Rabbit: What are you doing, Hare?
Hare: Nothing much, it seems.
Rabbit: Ah, the dolce far niente again. It must be your modus vivendi.
Hare: There’s nothing like a mixture of languages to get me going. So what are you doing?
Rabbit: Well, it’s harvest season. I’m busy preparing for winter. Every day there seems more to do. I wish my life were less hectic.
Hare: What do you mean?
Rabbit: Such stress! Others make such demands on my time, and I cannot accomplish everything — sometimes anything — I set out to do. I need more time and more energy.
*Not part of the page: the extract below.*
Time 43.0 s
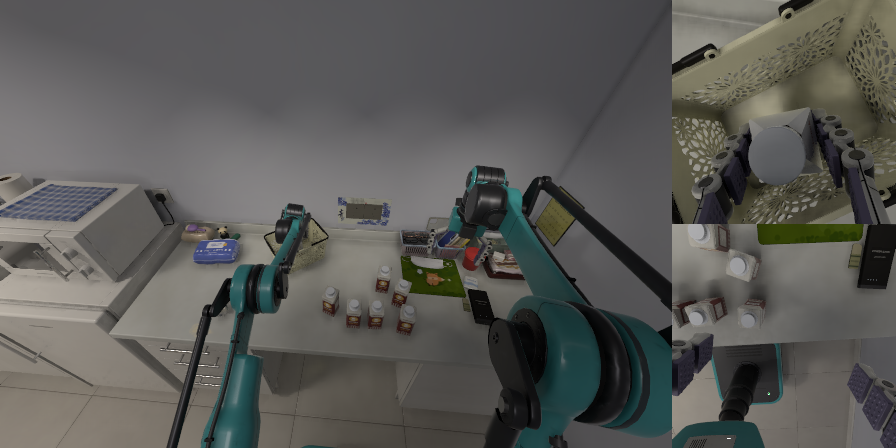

Hare: I know you’re clever. What tricks have you found to make better use of your time?
Rabbit: A great many! I make lists, I set goals, I sleep less. Still, by early evening, I feel exhausted and just eat myself to sleep. It angers me to see lazier animals, who lie around as if sleeping with their eyes open, so to speak.
Hare: That sounds unhealthy.
Rabbit: What can I do? More to the point, what do you do? You always seem very calm. Do you read poetry, or pray to an unknown god?
Hare: These are good things. My heart leaps up when I behold a rainbow in the sky ….
Rabbit: What are you talking about?
Hare: Not my words; someone else’s. He was excited to see such a sight that nature gave him, and was thankful for it.
Rabbit: I sense a lesson here somewhere.
Hare: No lesson: it’s just an observation. Haven’t you noticed how feeling grateful makes you feel more alive? Gratitude seems related to grace: it answers to grace, giving thanks for an outside gift —
Rabbit: Enough — I need to run —
Hare: — and thought itself imagines the rainbow as a heavenly sign. Thinking realizes its fullest scope when it takes form as a gift.
Rabbit, where are you?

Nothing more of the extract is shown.